By Katie Kissane MS, RD, CSSD
The ketogenic—also known as keto—diet is a low-carbohydrate, high-fat diet that puts the body into a metabolic state known as ketosis. Its origins date back as far as 1921 with the therapeutic use for epilepsy in children. In the late 90s and early 2000s, there was an increased interest in the diet as a strategy for weight loss, athletic performance, managing diabetes, or even more recently as a therapy for cancer or prevention of Alzheimer’s disease.
What Is Ketosis? Why Is It Important?
Ketosis refers to the normal metabolic process of fueling the body using fat when carbohydrates are no longer available. In normal conditions—in which a person does not have a metabolic condition—the body is metabolically “flexible.” This means that a person can use both fat and carbohydrate as a source of fuel.
When a person has been fasting or has started a high-fat, low-carbohydrate diet, there is an adaptive process that occurs in which the body shifts to burning mostly fat in a process known as ketogenesis. This process can take a few days to a week to occur in most people. Ketone bodies are molecules that are formed in the liver from fats. This is important because sugar (glucose) from carbohydrates is the predominant fuel source for the brain. Glucose can cross the blood-brain barrier to fuel the brain and fatty acids (from fat) can’t. Ketones, however, can cross over to the brain and therefore can be utilized by the brain for fuel. This was a particularly important adaptation for our ancestors during times of famine in which food was scarce.
What Makes the Ketogenic Diet Different Than Atkins?
The ketogenic diet is not a high-protein diet. The typical ketogenic diet is a ratio of 4 fat to every 1 protein. The typical distribution is 75-80% fat, 15-20% protein and 5% or less of carbohydrate. It is a very high-fat, moderate protein, and very low-carb diet. The Atkins diet does not have the same limitation on protein. Certain proteins, when broken down into amino acids, can be utilized similar to carbohydrate for fuel, and may cause a person to come out of ketosis. Many people make the mistake of thinking they are following a ketogenic diet, but they are really following more of an Atkins-style diet. It is often very difficult for people to eat around 80% of their calories as fat.
Who Can (or Can’t) Benefit from the Ketogenic Diet?
The Ketogenic diet is gaining traction as a diet for weight loss and disease prevention. Research on the ketogenic diet for weight loss and diabetes is promising, but due to the restrictive nature of the diet can be hard to sustain. Certain medications, when combined with the ketogenic diet, may increase the risk of dangerously low blood sugar. Working with a dietitian or health care provider when following this diet is recommended.
The ketogenic diet has been researched as a therapy for cancer patients due to the potential anti-tumor mechanisms of the diet.

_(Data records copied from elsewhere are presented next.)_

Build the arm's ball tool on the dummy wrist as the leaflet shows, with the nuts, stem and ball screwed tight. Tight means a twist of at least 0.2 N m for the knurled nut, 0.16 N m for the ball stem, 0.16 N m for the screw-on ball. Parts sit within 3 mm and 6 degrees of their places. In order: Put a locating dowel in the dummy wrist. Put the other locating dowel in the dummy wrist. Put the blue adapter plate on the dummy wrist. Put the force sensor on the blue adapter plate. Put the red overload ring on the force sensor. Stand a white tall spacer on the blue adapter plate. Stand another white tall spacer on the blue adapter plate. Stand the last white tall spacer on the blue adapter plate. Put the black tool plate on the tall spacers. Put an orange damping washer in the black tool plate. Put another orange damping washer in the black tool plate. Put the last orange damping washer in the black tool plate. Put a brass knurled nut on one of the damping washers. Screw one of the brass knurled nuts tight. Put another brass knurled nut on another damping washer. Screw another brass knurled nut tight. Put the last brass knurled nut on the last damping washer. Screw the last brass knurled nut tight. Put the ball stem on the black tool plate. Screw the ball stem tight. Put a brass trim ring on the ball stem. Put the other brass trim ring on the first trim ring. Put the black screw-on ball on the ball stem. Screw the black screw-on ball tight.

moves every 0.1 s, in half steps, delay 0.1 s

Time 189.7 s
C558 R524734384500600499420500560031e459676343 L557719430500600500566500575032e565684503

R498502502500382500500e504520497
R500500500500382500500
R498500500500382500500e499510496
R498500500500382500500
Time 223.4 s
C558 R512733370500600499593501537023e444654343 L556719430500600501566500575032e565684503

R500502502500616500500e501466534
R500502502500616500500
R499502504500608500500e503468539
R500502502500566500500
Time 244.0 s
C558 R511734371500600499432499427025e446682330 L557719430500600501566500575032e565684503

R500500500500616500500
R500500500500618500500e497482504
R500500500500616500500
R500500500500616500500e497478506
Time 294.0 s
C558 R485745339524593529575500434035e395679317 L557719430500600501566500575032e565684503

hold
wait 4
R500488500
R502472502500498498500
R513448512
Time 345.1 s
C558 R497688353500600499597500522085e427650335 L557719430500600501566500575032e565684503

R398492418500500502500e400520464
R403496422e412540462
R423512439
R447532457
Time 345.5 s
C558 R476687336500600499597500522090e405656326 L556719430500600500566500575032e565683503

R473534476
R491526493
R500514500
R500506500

However, there are some questions that need to be answered regarding the safety and efficacy of using this dietary approach with cancer patients before this becomes a widely-used therapy.
The evidence on the ketogenic diet in athletic performance is mixed. It is likely not a good approach for athletes participating in high-intensity activity or power sports such as weightlifting or sprinting. This is because the process of burning fat is too slow for high-energy activities in which carbohydrates provide a rapid source of fuel.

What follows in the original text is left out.